3. Automating Harris Matrix Validation via Python DAG Pipelines
Field-to-database synchronization requires automated validation before matrix rendering. The following Python pipeline uses psycopg2 for database connectivity and networkx for topological verification. Save to /srv/heritage_gis/scripts/validate_harris.py.
import psycopg2
import networkx as nx
from pathlib import Path
DB_CONFIG = {
"host": "localhost",
"dbname": "heritage_excavation",
"user": "gis_admin",
"password": "secure_passphrase"
}
def build_and_validate_dag():
conn = psycopg2.connect(**DB_CONFIG)
cur = conn.cursor()
cur.execute("SELECT superior_id, inferior_id FROM stratigraphic_edges WHERE validation_flag = TRUE")
edges = cur.fetchall()
G = nx.DiGraph()
G.add_edges_from(edges)
# Detect cycles
cycles = list(nx.simple_cycles(G))
if cycles:
print(f"CRITICAL: {len(cycles)} stratigraphic cycles detected. Halting matrix export.")
for c in cycles:
print(f" -> Cycle path: {' -> '.join(c)}")
return False
# Verify topological sort exists (valid Harris sequence)
try:
sequence = list(nx.topological_sort(G))
print(f"VALID DAG: {len(sequence)} contexts sequenced successfully.")
Path("/srv/heritage_gis/exports/harris_sequence.txt").write_text("\n".join(sequence))
return True
except nx.NetworkXUnfeasible:
print("ERROR: Graph contains undetected cycles or disconnected components.")
return False
finally:
cur.close()
conn.close()
if __name__ == "__main__":
build_and_validate_dag()
This pipeline integrates seamlessly with workflows for Automating Artifact Attribute Synchronization, ensuring context-level metadata propagates correctly before matrix serialization.
4. Query Optimization, Tolerance Calibration & Data Integrity Protocols
Large excavation datasets degrade query performance without explicit indexing and tolerance management. Implement BRIN indexes for temporal filtering and maintain GiST for spatial joins. Review execution plans using EXPLAIN (ANALYZE, BUFFERS) and enforce work_mem = '256MB' for recursive CTE operations. For comprehensive Query Optimization for Large Excavation Datasets, partition the contexts table by recording_date or trench_id when exceeding 500,000 records.
Spatial tolerance must be explicitly defined per project phase. Early trenching may require 0.05 m snapping, while micro-stratigraphic sampling demands 0.002 m. Store tolerance parameters in a project configuration table to prevent hard-coded drift across scripts.
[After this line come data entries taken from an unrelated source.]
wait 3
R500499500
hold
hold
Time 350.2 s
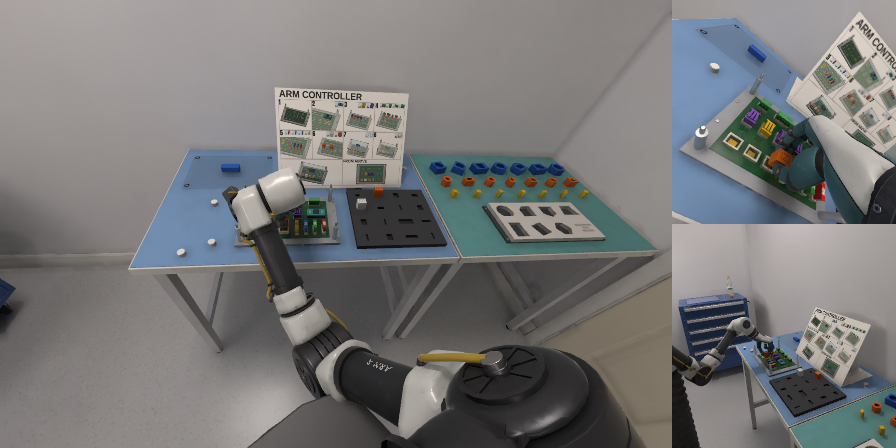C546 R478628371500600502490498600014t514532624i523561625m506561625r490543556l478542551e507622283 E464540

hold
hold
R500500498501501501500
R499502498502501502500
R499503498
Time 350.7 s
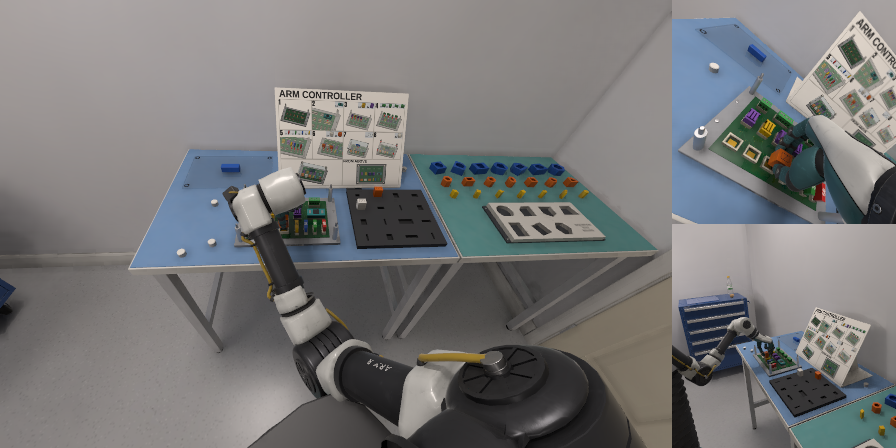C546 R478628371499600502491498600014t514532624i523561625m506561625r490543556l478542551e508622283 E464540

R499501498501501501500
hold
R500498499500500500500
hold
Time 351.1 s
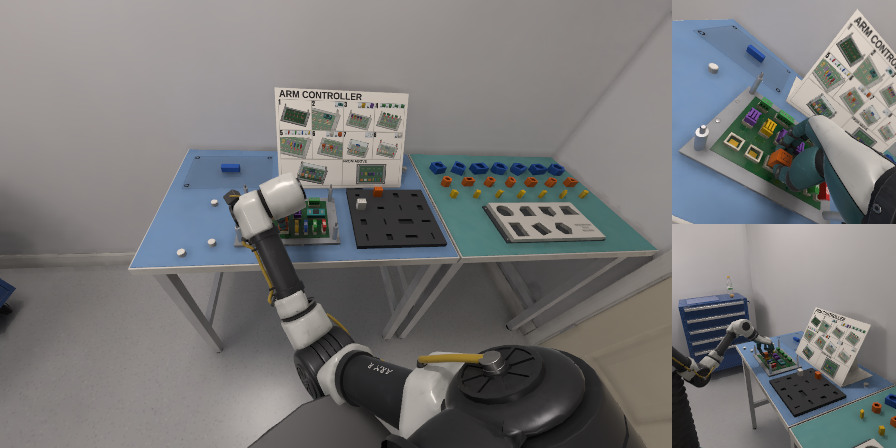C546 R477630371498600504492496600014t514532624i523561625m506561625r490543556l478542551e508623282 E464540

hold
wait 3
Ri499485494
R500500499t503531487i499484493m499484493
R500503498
Implement Emergency Data Freeze & Recovery Protocols before bulk matrix regeneration. Set transaction isolation to REPEATABLE READ during validation runs to prevent phantom reads. Maintain WAL archiving at /var/lib/postgresql/data/pg_wal/ and execute pg_dump --format=custom --compress=9 -d heritage_excavation -f /srv/backups/stratigraphy_$(date +%F).dump prior to schema migrations.
By enforcing strict spatial tolerances, isolating topological cycles at ingestion, and automating DAG validation, heritage teams can maintain mathematically sound Harris Matrices that withstand peer review and long-term archival standards.